No mesmo filme, quando Narda está vulnerável às flechas de Arjuna, Krisna, peremptório, lhe ordena que atire as flechas. Arjuna sequer lhe dá ouvidos... por 3 vezes. Como assim, não obedecer aos comandos de um deus que lhe fala diretamente?

Há muito que falar sobre essas coisas, mas não me cabe tempo e muito menos paciência e minha coerência me adverte não ensinar nada do que eu entendo como entendimento. Haverá o momento certo, a pessoa certa, no cenário certo que eu terei a obrigação de expor-me e essa pessoa levará adiante, aonde a informação tem que chegar.

Neste mesmo filme, na cena final, Yudhisthira passa, vivo, o portal do Paraíso, onde encontra, em bem-aveturança, o seu primo Duryôdhana.

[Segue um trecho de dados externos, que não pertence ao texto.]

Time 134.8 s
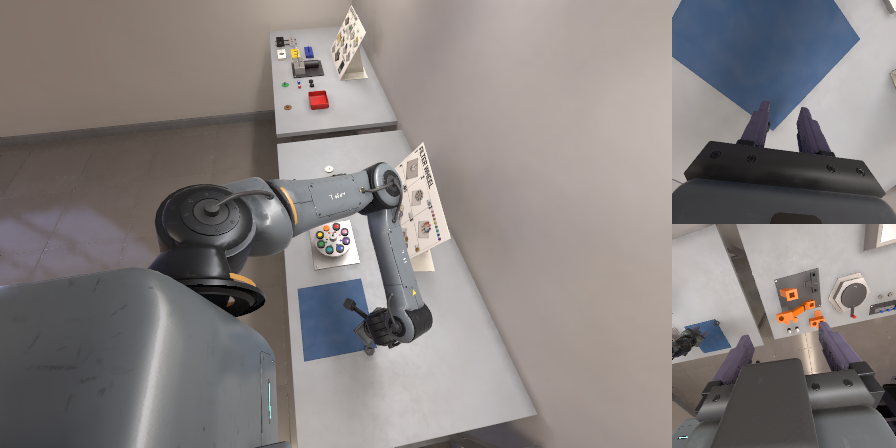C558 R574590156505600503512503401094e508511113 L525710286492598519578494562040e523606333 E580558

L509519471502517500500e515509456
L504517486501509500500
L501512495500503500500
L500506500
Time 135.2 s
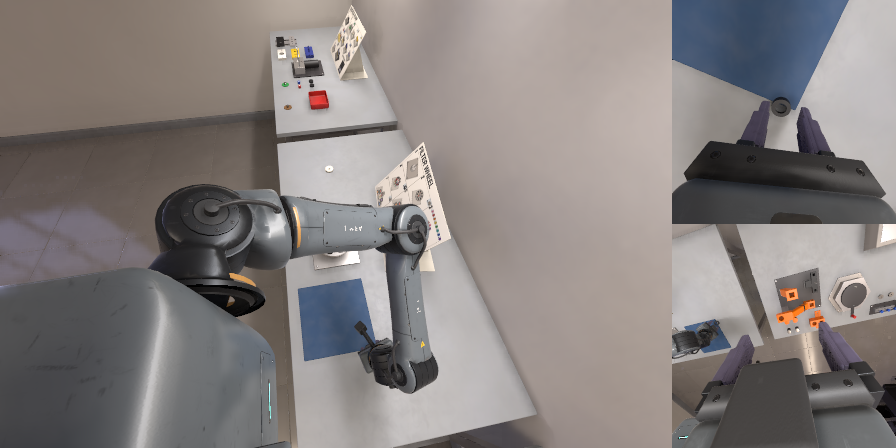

Decepcionado pede a Vyasa que o leve até onde estavam seus irmãos e Draupadi... tão virtuosos e capacitados para a ação reta! Onde estavam? Sofriam no reino das sombras, no meio de dejetos, corpos putrefatos e nenhum ar puro... Como assim?

Vyasa responde simples... tudo é Maya, meu querido.

E eu pergunto a todos esses mestres e discípulos e seguidores e mantenedores da imaculabilidade por que insistem em ser e agir como Dhritarastra – cegos de olhos e de almas? Por que não escutar, ao menos, a fala de Kunti Deva que diz que para enxergar basta um pouquinho de coragem?

Por que tanta devoção a Maya, mestres?